La Fédération Espagnole de Football convoque en urgence une assemblée générale extraordinaire pour examiner l’affaire du baiser forcé du président Luis Rubiales envers la joueuse Jennifer Hermoso lors de la finale de la Coupe du Monde Féminine. La polémique grandit alors que des personnalités politiques et sportives appellent à des mesures et que Rubiales s’accroche à son poste.
La Fédération Espagnole de Football (RFEF) se retrouve en pleine tourmente suite à un événement survenu en marge de la finale de la Coupe du Monde Féminine.
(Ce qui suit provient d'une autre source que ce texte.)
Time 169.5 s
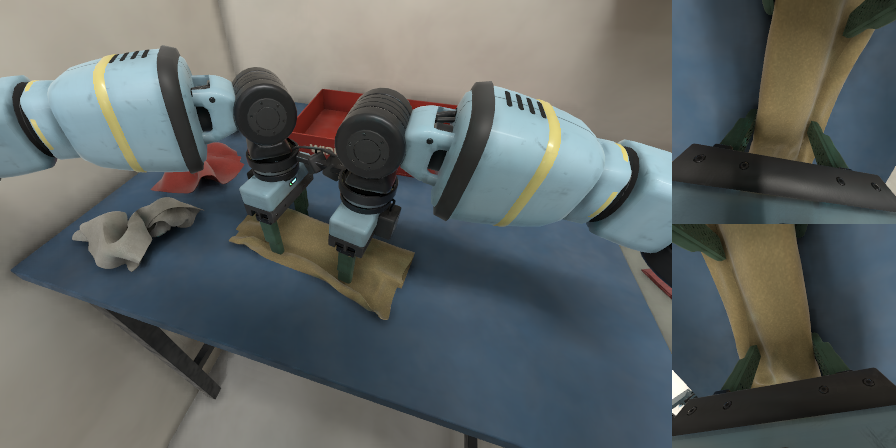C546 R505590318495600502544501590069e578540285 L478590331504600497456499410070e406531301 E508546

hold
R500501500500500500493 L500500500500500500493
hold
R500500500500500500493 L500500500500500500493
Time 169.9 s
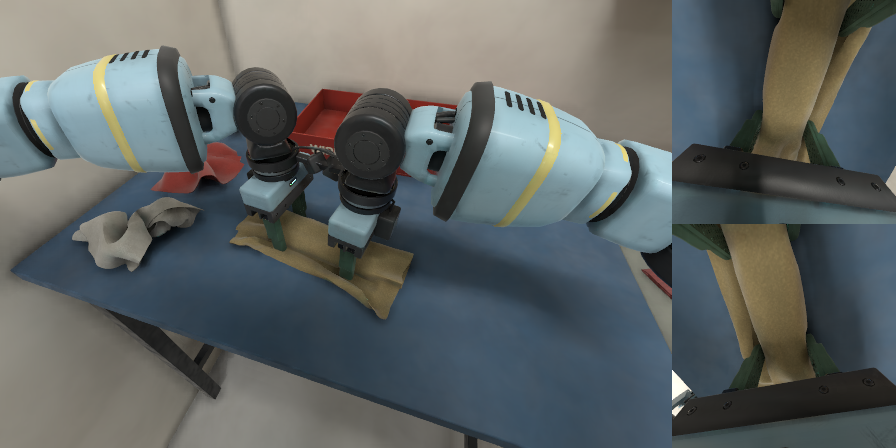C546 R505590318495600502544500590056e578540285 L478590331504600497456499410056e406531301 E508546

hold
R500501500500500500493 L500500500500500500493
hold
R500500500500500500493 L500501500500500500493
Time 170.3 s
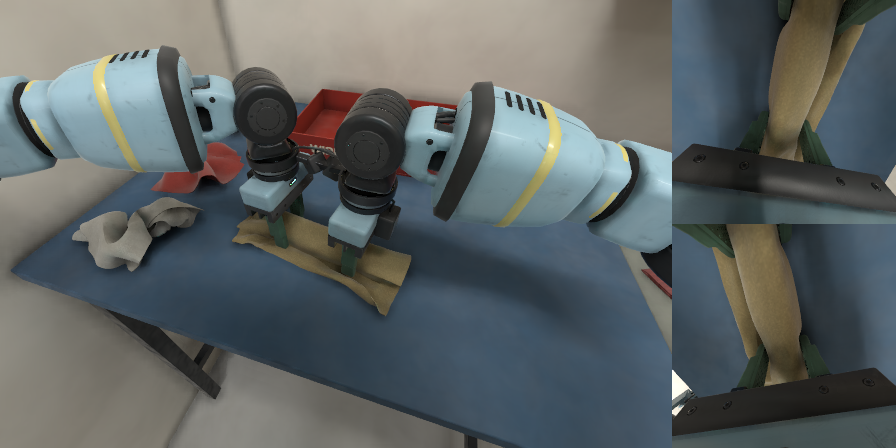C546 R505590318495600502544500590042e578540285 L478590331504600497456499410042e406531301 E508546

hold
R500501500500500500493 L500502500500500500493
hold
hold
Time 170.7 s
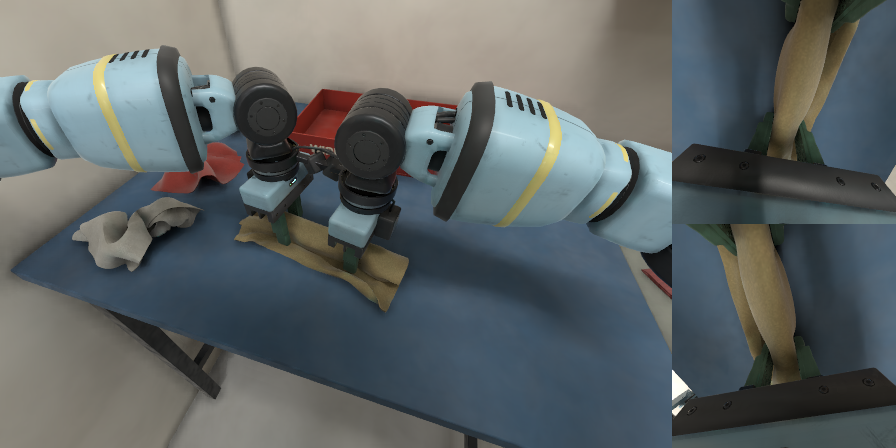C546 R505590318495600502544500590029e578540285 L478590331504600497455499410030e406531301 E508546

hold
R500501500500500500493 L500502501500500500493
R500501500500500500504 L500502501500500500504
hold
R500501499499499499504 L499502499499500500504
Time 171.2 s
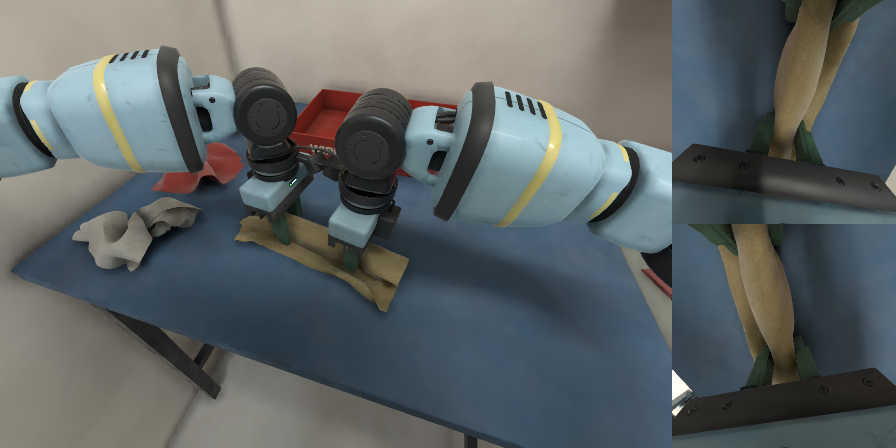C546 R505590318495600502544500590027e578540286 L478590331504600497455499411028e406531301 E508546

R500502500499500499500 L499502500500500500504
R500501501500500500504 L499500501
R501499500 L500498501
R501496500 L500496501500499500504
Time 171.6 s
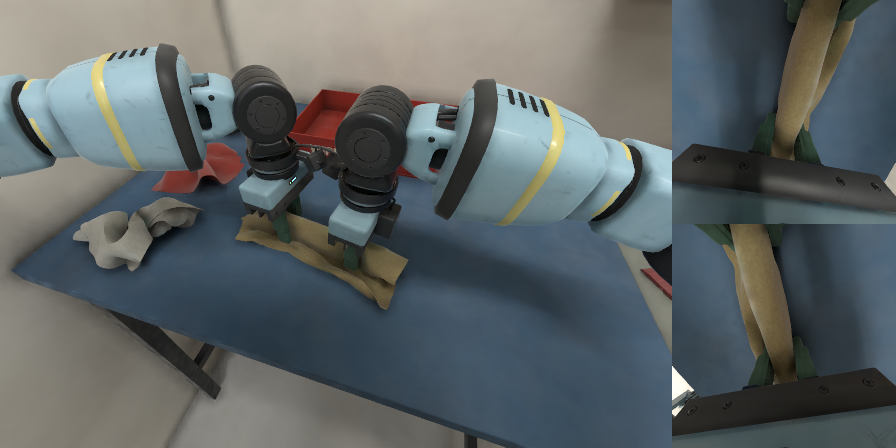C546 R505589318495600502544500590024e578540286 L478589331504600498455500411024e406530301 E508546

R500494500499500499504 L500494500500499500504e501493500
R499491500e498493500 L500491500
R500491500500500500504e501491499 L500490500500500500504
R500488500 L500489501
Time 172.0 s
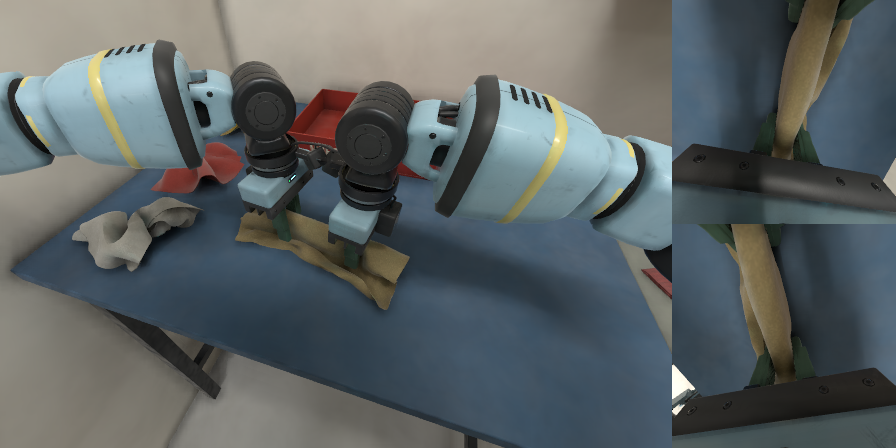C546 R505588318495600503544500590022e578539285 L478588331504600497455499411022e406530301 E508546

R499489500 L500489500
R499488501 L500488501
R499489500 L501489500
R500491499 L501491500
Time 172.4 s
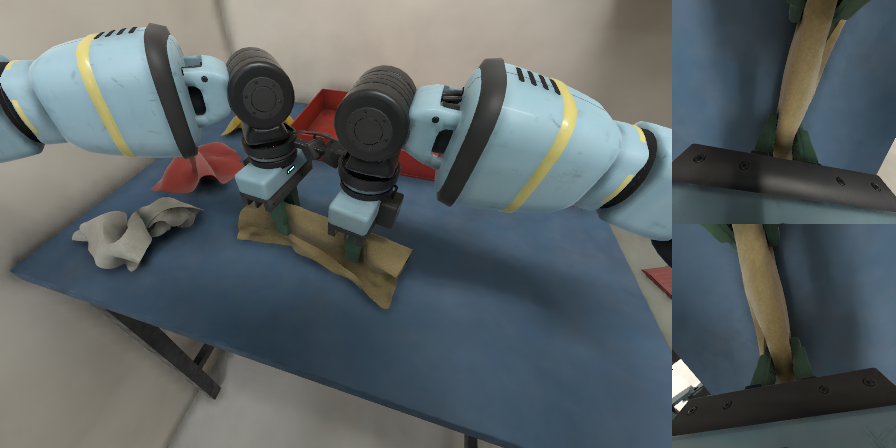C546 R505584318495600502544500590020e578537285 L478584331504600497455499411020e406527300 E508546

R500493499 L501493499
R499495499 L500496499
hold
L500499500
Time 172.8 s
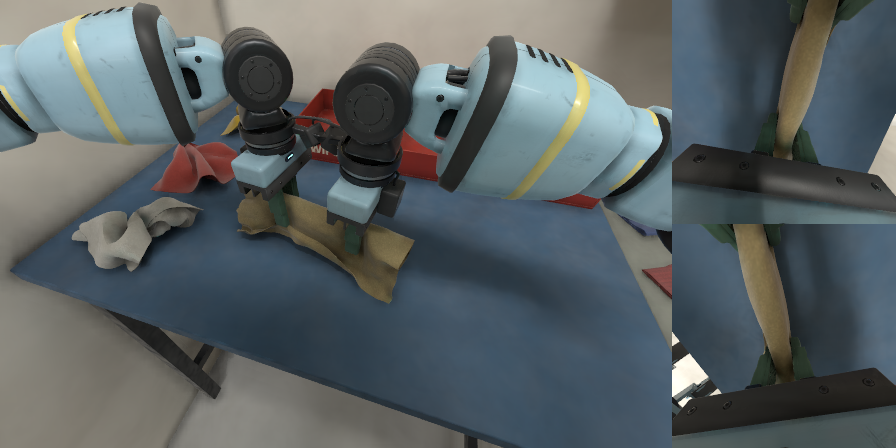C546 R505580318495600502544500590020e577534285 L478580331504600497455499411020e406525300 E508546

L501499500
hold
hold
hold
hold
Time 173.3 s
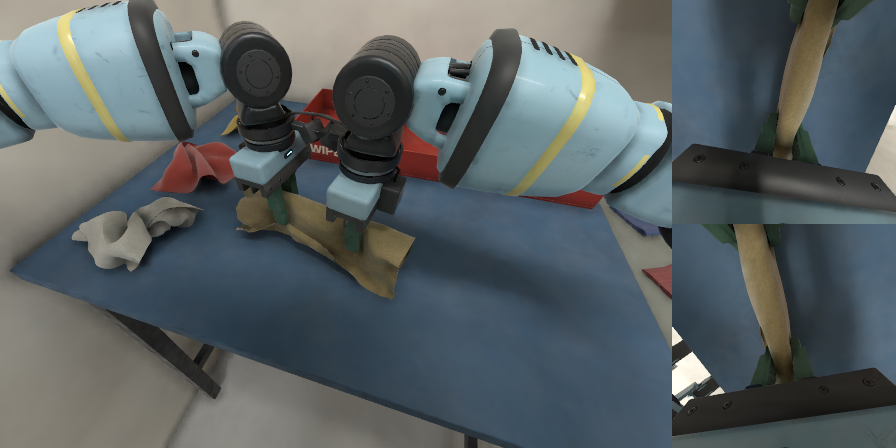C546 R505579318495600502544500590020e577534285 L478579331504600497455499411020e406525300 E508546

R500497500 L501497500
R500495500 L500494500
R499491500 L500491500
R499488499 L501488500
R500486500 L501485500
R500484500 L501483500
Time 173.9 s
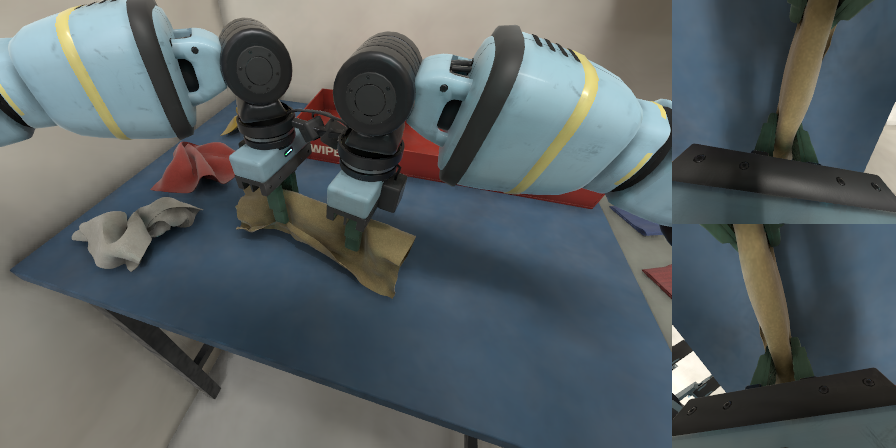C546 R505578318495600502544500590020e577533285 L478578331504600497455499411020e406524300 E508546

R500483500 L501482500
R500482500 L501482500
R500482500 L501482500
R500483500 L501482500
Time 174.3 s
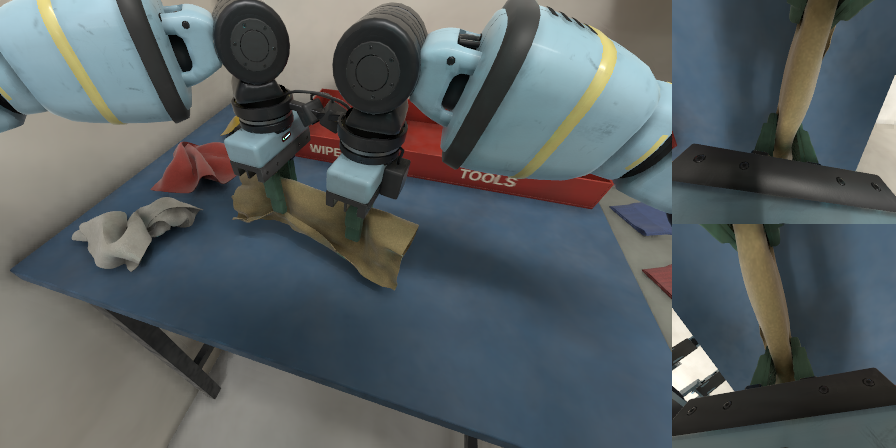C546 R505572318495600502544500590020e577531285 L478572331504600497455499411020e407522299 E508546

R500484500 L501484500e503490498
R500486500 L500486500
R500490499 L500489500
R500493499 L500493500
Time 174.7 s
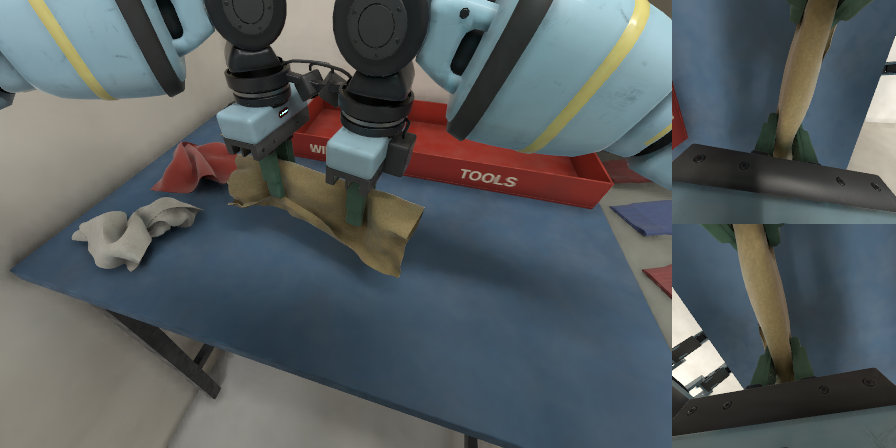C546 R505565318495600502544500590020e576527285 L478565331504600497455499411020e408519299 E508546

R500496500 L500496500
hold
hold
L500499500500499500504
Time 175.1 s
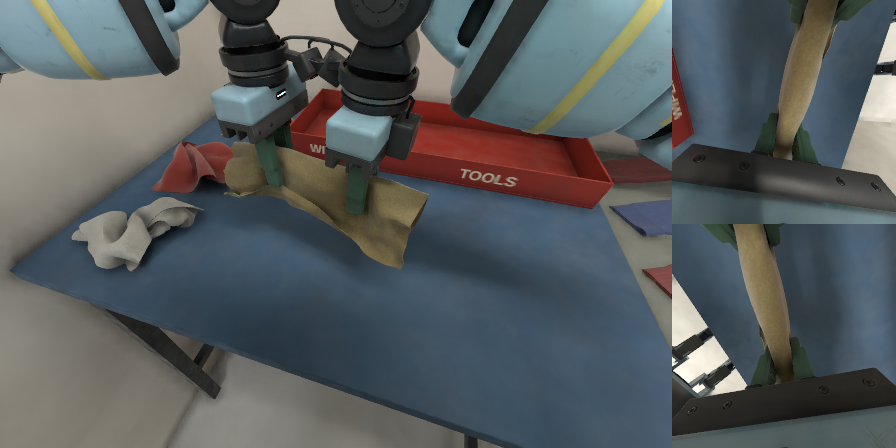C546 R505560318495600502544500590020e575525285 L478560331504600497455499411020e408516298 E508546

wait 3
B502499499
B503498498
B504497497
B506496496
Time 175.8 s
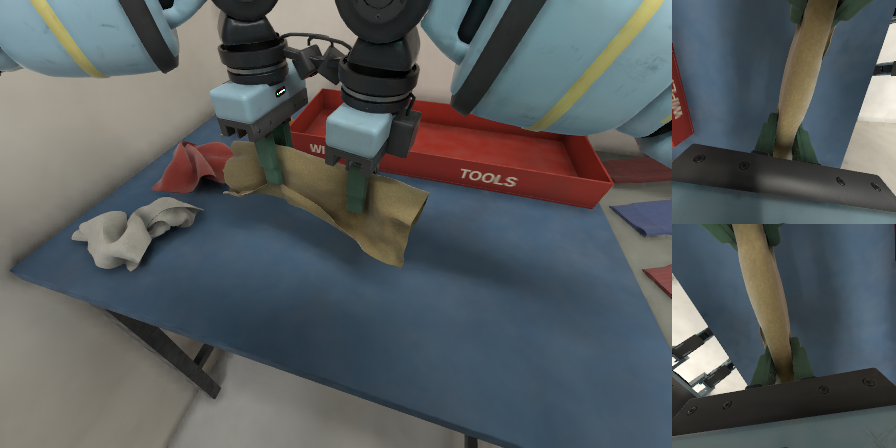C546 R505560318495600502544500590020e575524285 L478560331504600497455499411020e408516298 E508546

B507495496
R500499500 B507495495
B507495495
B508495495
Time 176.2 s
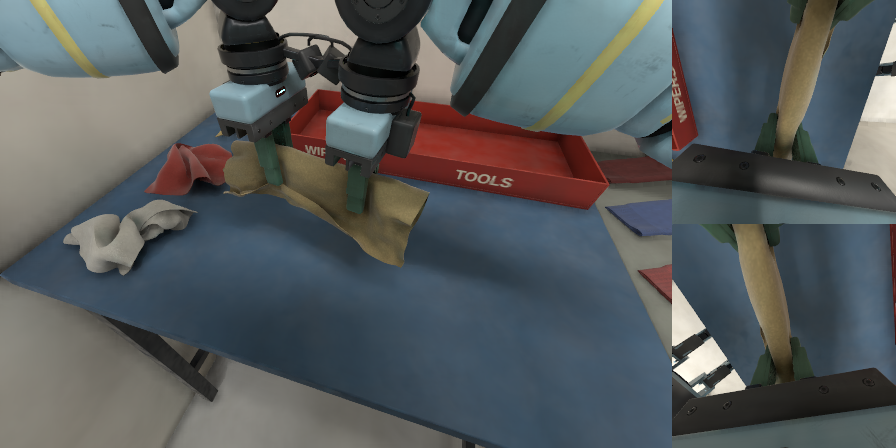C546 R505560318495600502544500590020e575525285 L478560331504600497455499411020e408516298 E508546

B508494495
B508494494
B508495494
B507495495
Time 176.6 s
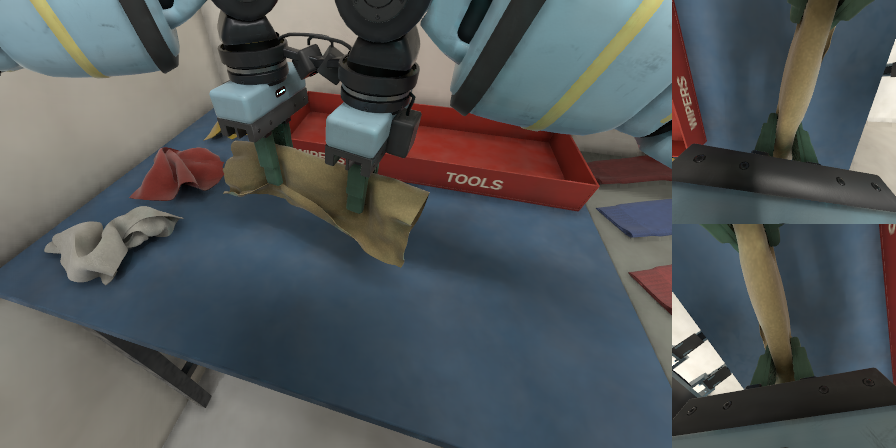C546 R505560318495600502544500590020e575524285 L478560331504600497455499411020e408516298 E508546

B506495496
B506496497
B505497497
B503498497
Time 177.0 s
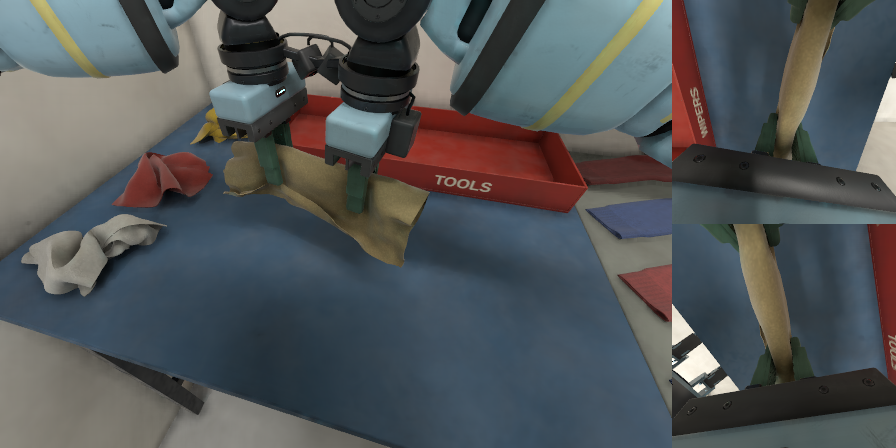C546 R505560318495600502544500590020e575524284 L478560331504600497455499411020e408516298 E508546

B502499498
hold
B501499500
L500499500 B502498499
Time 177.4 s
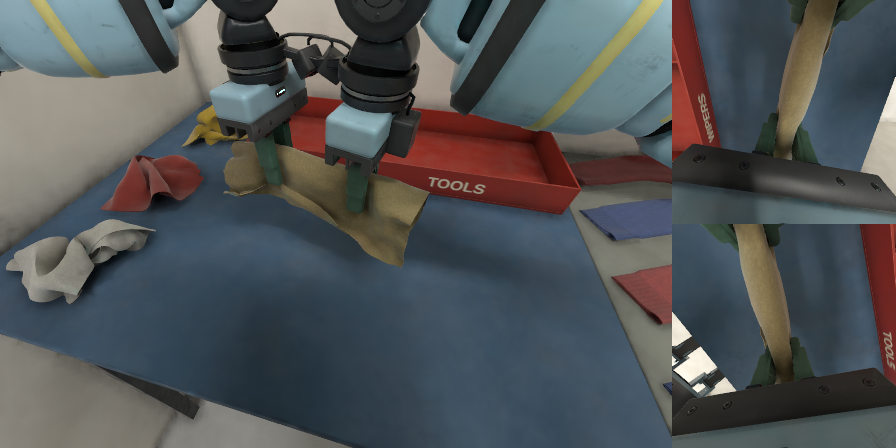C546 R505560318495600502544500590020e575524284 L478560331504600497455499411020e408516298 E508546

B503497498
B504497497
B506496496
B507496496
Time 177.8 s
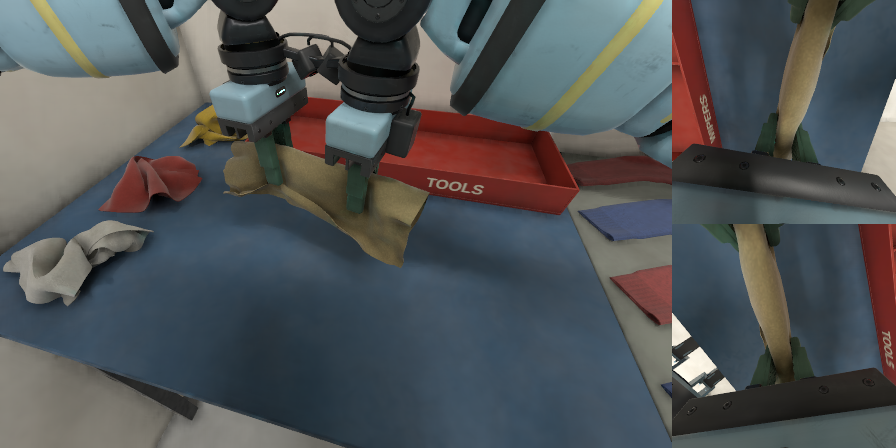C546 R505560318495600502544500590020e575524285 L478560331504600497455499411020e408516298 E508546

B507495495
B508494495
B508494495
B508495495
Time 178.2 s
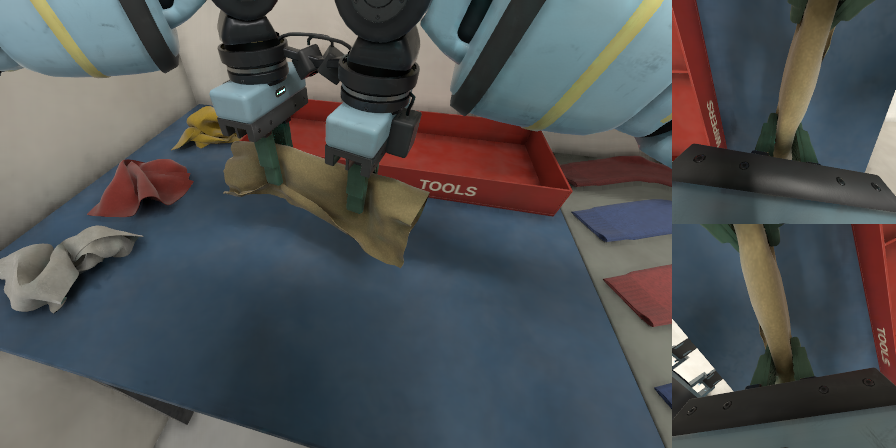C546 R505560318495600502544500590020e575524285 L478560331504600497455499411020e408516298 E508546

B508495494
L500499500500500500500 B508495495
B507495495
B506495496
Le geste du président Luis Rubiales, qui a embrassé de force la joueuse Jennifer Hermoso lors de la cérémonie de remise du trophée, a déclenché un scandale et des réactions en chaîne. Dans le sillage de cette controverse, la RFEF a annoncé la convocation d’une assemblée générale extraordinaire, programmée pour le 25 août, afin d’examiner en profondeur l’incident et ses conséquences.
La situation se tend pour Luis Rubiales, alors que des personnalités politiques et sportives expriment leur mécontentement face à son comportement. Le Premier ministre espagnol, Pedro Sánchez, a qualifié le geste de « inacceptable », critiquant également les excuses jugées « insuffisantes » et « inappropriées » du président de la fédération. Les appels à la démission de Rubiales sont de plus en plus audibles, certains ministres gouvernementaux allant jusqu’à demander publiquement son départ.
La réaction ne s’est pas limitée au monde politique, puisque l’Association des Footballeurs Espagnols (AFE) a également exprimé son mécontentement. L’AFE, regroupant joueurs et joueuses, a exigé des « mesures nécessaires » face à « la gravité » de l’incident. Selon le protocole d’action du Conseil Supérieur des Sports en matière de violence sexuelle, le baiser forcé est considéré comme une « conduite inacceptable entraînant des conséquences immédiates ».
Le président Rubiales fait face à des pressions croissantes, mais il n’entend pas se retirer de son poste pour le moment. Cependant, le gouvernement espagnol a déjà pris des mesures, comme la saisie du Conseil Supérieur des Sports pour « infraction grave ». Par ailleurs, le fait que Rubiales ait convoqué lui-même l’assemblée générale extraordinaire suscite des interrogations quant à son issue. Cette réunion permettra à Rubiales de se défendre, mais aussi de solliciter le soutien des dirigeants des fédérations régionales. Une chose est certaine : cette affaire, qui mêle sport, politique et valeurs sociétales, est loin d’être close et continue de faire des vagues dans le monde du football espagnol.